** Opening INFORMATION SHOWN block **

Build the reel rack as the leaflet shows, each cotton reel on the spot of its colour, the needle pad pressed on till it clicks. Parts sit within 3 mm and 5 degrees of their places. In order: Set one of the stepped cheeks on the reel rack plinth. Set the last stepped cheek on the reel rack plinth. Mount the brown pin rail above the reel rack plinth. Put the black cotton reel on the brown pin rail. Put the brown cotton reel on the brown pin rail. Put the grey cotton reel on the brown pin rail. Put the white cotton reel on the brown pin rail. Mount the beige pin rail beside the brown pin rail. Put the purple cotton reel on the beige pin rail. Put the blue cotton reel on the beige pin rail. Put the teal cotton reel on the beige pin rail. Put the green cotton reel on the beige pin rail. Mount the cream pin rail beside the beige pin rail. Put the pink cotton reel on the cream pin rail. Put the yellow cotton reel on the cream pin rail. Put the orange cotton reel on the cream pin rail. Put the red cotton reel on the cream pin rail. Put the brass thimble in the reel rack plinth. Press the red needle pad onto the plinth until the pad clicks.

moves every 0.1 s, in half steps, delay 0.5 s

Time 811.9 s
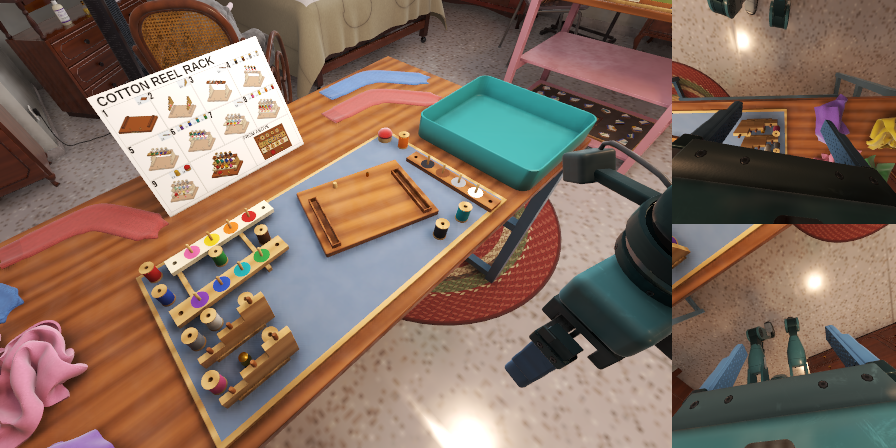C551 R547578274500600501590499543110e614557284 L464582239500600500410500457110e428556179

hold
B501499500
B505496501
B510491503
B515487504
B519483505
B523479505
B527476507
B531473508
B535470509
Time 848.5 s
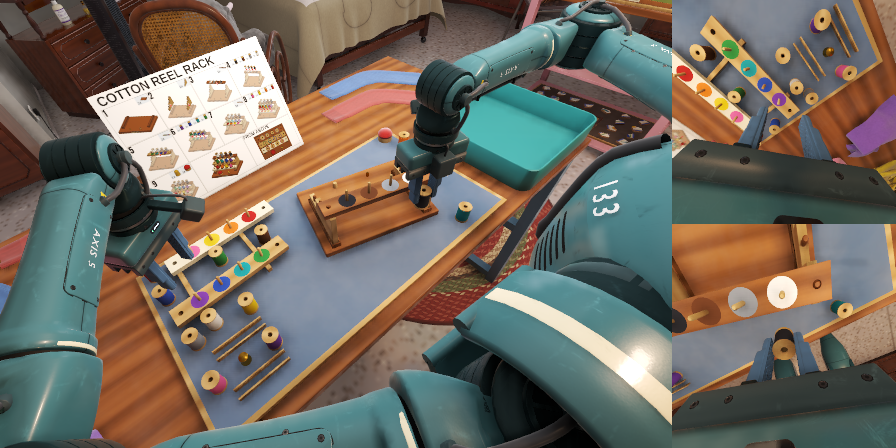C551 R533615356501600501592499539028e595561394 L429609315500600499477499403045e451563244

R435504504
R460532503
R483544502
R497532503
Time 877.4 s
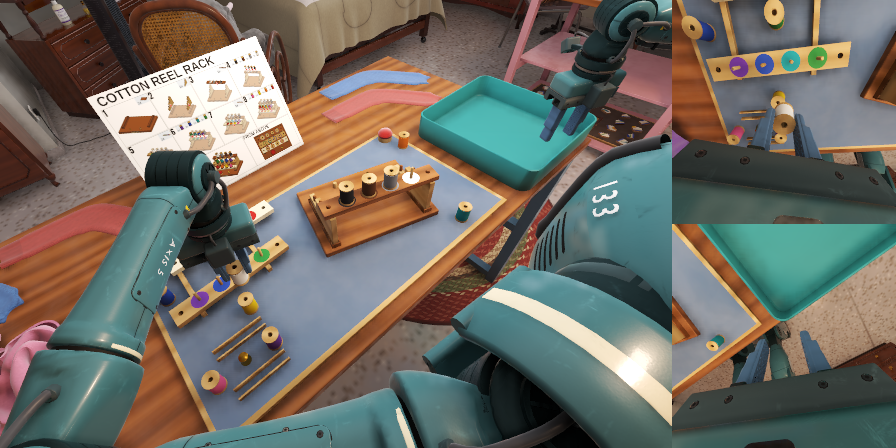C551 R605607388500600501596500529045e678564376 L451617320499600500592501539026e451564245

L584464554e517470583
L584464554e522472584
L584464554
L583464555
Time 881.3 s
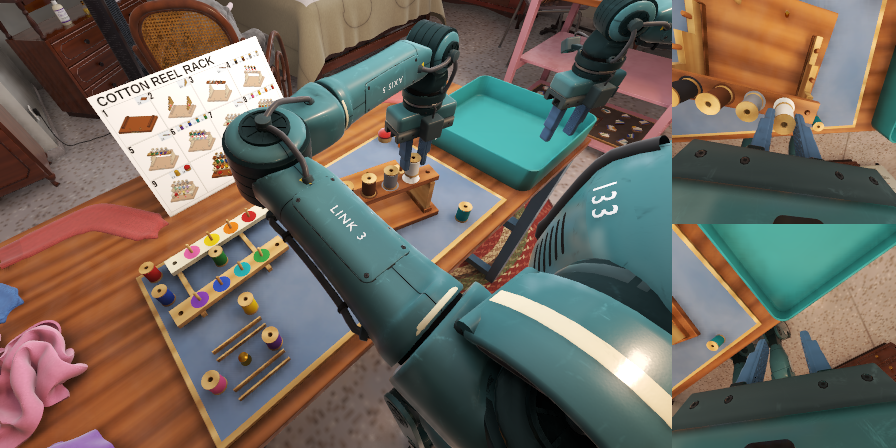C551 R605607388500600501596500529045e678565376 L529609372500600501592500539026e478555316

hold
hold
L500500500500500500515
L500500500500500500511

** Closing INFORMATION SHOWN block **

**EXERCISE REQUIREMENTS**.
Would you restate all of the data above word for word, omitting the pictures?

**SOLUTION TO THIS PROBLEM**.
Build the reel rack as the leaflet shows, each cotton reel on the spot of its colour, the needle pad pressed on till it clicks. Parts sit within 3 mm and 5 degrees of their places. In order: Set one of the stepped cheeks on the reel rack plinth. Set the last stepped cheek on the reel rack plinth. Mount the brown pin rail above the reel rack plinth. Put the black cotton reel on the brown pin rail. Put the brown cotton reel on the brown pin rail. Put the grey cotton reel on the brown pin rail. Put the white cotton reel on the brown pin rail. Mount the beige pin rail beside the brown pin rail. Put the purple cotton reel on the beige pin rail. Put the blue cotton reel on the beige pin rail. Put the teal cotton reel on the beige pin rail. Put the green cotton reel on the beige pin rail. Mount the cream pin rail beside the beige pin rail. Put the pink cotton reel on the cream pin rail. Put the yellow cotton reel on the cream pin rail. Put the orange cotton reel on the cream pin rail. Put the red cotton reel on the cream pin rail. Put the brass thimble in the reel rack plinth. Press the red needle pad onto the plinth until the pad clicks.

moves every 0.1 s, in half steps, delay 0.5 s

Time 811.9 s
C551 R547578274500600501590499543110e614557284 L464582239500600500410500457110e428556179

hold
B501499500
B505496501
B510491503
B515487504
B519483505
B523479505
B527476507
B531473508
B535470509
Time 848.5 s
C551 R533615356501600501592499539028e595561394 L429609315500600499477499403045e451563244

R435504504
R460532503
R483544502
R497532503
Time 877.4 s
C551 R605607388500600501596500529045e678564376 L451617320499600500592501539026e451564245

L584464554e517470583
L584464554e522472584
L584464554
L583464555
Time 881.3 s
C551 R605607388500600501596500529045e678565376 L529609372500600501592500539026e478555316

hold
hold
L500500500500500500515
L500500500500500500511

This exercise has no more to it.